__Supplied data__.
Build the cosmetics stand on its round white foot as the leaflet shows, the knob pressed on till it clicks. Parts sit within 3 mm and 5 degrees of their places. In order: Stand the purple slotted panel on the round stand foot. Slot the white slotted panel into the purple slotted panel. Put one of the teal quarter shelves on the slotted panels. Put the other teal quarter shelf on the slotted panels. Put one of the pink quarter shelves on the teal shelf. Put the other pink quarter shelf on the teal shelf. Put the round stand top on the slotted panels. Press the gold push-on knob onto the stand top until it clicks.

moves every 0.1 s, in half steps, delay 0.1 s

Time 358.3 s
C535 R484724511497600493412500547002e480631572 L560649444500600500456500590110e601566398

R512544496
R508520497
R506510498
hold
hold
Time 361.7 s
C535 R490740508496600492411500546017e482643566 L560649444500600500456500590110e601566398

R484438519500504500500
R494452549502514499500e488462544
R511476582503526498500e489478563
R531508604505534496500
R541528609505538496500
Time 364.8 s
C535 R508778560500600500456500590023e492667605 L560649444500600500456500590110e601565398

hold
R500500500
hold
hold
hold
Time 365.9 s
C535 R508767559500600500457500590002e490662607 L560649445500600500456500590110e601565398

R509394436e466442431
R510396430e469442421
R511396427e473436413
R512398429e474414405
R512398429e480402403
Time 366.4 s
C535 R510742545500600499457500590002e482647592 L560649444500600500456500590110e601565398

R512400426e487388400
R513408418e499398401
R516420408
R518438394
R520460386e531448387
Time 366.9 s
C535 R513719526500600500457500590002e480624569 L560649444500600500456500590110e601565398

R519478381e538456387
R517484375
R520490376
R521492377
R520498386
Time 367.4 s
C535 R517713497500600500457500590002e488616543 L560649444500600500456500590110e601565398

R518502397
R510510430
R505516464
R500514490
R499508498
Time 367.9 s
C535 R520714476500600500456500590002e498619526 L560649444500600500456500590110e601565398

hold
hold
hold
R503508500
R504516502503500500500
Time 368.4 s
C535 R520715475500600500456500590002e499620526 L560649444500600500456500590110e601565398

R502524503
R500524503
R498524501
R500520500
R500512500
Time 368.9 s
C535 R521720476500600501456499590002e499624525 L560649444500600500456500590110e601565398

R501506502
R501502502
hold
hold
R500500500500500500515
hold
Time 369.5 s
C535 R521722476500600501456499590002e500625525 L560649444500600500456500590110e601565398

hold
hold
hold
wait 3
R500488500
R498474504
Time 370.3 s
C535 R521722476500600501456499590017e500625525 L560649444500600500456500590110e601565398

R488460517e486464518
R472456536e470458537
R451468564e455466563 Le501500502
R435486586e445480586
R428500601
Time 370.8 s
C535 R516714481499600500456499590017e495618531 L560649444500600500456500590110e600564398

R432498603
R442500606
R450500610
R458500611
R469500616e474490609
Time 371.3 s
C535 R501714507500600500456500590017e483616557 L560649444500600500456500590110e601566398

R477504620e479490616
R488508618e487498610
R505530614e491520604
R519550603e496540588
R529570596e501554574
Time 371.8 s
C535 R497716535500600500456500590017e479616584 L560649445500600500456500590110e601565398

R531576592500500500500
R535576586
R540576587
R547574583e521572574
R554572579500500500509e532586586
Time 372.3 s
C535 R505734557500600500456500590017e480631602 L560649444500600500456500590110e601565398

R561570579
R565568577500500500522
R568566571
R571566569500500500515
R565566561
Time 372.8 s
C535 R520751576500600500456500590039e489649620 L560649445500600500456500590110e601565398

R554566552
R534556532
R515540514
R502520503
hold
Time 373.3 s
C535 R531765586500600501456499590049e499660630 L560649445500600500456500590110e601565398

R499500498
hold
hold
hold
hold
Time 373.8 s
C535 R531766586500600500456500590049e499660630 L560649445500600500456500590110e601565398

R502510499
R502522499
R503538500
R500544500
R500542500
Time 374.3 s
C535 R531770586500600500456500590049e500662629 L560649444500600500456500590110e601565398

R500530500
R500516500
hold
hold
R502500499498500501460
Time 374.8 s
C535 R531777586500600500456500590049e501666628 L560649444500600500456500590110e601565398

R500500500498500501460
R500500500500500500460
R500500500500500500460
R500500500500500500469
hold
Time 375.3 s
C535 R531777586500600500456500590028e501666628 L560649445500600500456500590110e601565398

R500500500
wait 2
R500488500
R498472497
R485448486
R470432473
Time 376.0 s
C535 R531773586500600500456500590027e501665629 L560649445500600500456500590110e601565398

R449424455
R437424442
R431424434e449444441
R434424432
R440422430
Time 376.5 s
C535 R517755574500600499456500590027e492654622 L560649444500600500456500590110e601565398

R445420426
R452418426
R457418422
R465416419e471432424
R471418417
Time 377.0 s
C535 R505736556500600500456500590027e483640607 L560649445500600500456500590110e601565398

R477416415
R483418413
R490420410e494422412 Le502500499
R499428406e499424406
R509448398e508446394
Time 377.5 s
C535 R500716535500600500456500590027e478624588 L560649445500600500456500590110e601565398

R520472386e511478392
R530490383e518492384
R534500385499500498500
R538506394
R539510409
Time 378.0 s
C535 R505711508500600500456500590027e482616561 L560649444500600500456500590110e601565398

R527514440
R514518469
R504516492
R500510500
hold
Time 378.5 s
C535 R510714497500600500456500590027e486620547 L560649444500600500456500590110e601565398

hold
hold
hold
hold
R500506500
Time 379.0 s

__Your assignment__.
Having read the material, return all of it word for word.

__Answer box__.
Build the cosmetics stand on its round white foot as the leaflet shows, the knob pressed on till it clicks. Parts sit within 3 mm and 5 degrees of their places. In order: Stand the purple slotted panel on the round stand foot. Slot the white slotted panel into the purple slotted panel. Put one of the teal quarter shelves on the slotted panels. Put the other teal quarter shelf on the slotted panels. Put one of the pink quarter shelves on the teal shelf. Put the other pink quarter shelf on the teal shelf. Put the round stand top on the slotted panels. Press the gold push-on knob onto the stand top until it clicks.

moves every 0.1 s, in half steps, delay 0.1 s

Time 358.3 s
C535 R484724511497600493412500547002e480631572 L560649444500600500456500590110e601566398

R512544496
R508520497
R506510498
hold
hold
Time 361.7 s
C535 R490740508496600492411500546017e482643566 L560649444500600500456500590110e601566398

R484438519500504500500
R494452549502514499500e488462544
R511476582503526498500e489478563
R531508604505534496500
R541528609505538496500
Time 364.8 s
C535 R508778560500600500456500590023e492667605 L560649444500600500456500590110e601565398

hold
R500500500
hold
hold
hold
Time 365.9 s
C535 R508767559500600500457500590002e490662607 L560649445500600500456500590110e601565398

R509394436e466442431
R510396430e469442421
R511396427e473436413
R512398429e474414405
R512398429e480402403
Time 366.4 s
C535 R510742545500600499457500590002e482647592 L560649444500600500456500590110e601565398

R512400426e487388400
R513408418e499398401
R516420408
R518438394
R520460386e531448387
Time 366.9 s
C535 R513719526500600500457500590002e480624569 L560649444500600500456500590110e601565398

R519478381e538456387
R517484375
R520490376
R521492377
R520498386
Time 367.4 s
C535 R517713497500600500457500590002e488616543 L560649444500600500456500590110e601565398

R518502397
R510510430
R505516464
R500514490
R499508498
Time 367.9 s
C535 R520714476500600500456500590002e498619526 L560649444500600500456500590110e601565398

hold
hold
hold
R503508500
R504516502503500500500
Time 368.4 s
C535 R520715475500600500456500590002e499620526 L560649444500600500456500590110e601565398

R502524503
R500524503
R498524501
R500520500
R500512500
Time 368.9 s
C535 R521720476500600501456499590002e499624525 L560649444500600500456500590110e601565398

R501506502
R501502502
hold
hold
R500500500500500500515
hold
Time 369.5 s
C535 R521722476500600501456499590002e500625525 L560649444500600500456500590110e601565398

hold
hold
hold
wait 3
R500488500
R498474504
Time 370.3 s
C535 R521722476500600501456499590017e500625525 L560649444500600500456500590110e601565398

R488460517e486464518
R472456536e470458537
R451468564e455466563 Le501500502
R435486586e445480586
R428500601
Time 370.8 s
C535 R516714481499600500456499590017e495618531 L560649444500600500456500590110e600564398

R432498603
R442500606
R450500610
R458500611
R469500616e474490609
Time 371.3 s
C535 R501714507500600500456500590017e483616557 L560649444500600500456500590110e601566398

R477504620e479490616
R488508618e487498610
R505530614e491520604
R519550603e496540588
R529570596e501554574
Time 371.8 s
C535 R497716535500600500456500590017e479616584 L560649445500600500456500590110e601565398

R531576592500500500500
R535576586
R540576587
R547574583e521572574
R554572579500500500509e532586586
Time 372.3 s
C535 R505734557500600500456500590017e480631602 L560649444500600500456500590110e601565398

R561570579
R565568577500500500522
R568566571
R571566569500500500515
R565566561
Time 372.8 s
C535 R520751576500600500456500590039e489649620 L560649445500600500456500590110e601565398

R554566552
R534556532
R515540514
R502520503
hold
Time 373.3 s
C535 R531765586500600501456499590049e499660630 L560649445500600500456500590110e601565398

R499500498
hold
hold
hold
hold
Time 373.8 s
C535 R531766586500600500456500590049e499660630 L560649445500600500456500590110e601565398

R502510499
R502522499
R503538500
R500544500
R500542500
Time 374.3 s
C535 R531770586500600500456500590049e500662629 L560649444500600500456500590110e601565398

R500530500
R500516500
hold
hold
R502500499498500501460
Time 374.8 s
C535 R531777586500600500456500590049e501666628 L560649444500600500456500590110e601565398

R500500500498500501460
R500500500500500500460
R500500500500500500460
R500500500500500500469
hold
Time 375.3 s
C535 R531777586500600500456500590028e501666628 L560649445500600500456500590110e601565398

R500500500
wait 2
R500488500
R498472497
R485448486
R470432473
Time 376.0 s
C535 R531773586500600500456500590027e501665629 L560649445500600500456500590110e601565398

R449424455
R437424442
R431424434e449444441
R434424432
R440422430
Time 376.5 s
C535 R517755574500600499456500590027e492654622 L560649444500600500456500590110e601565398

R445420426
R452418426
R457418422
R465416419e471432424
R471418417
Time 377.0 s
C535 R505736556500600500456500590027e483640607 L560649445500600500456500590110e601565398

R477416415
R483418413
R490420410e494422412 Le502500499
R499428406e499424406
R509448398e508446394
Time 377.5 s
C535 R500716535500600500456500590027e478624588 L560649445500600500456500590110e601565398

R520472386e511478392
R530490383e518492384
R534500385499500498500
R538506394
R539510409
Time 378.0 s
C535 R505711508500600500456500590027e482616561 L560649444500600500456500590110e601565398

R527514440
R514518469
R504516492
R500510500
hold
Time 378.5 s
C535 R510714497500600500456500590027e486620547 L560649444500600500456500590110e601565398

hold
hold
hold
hold
R500506500
Time 379.0 s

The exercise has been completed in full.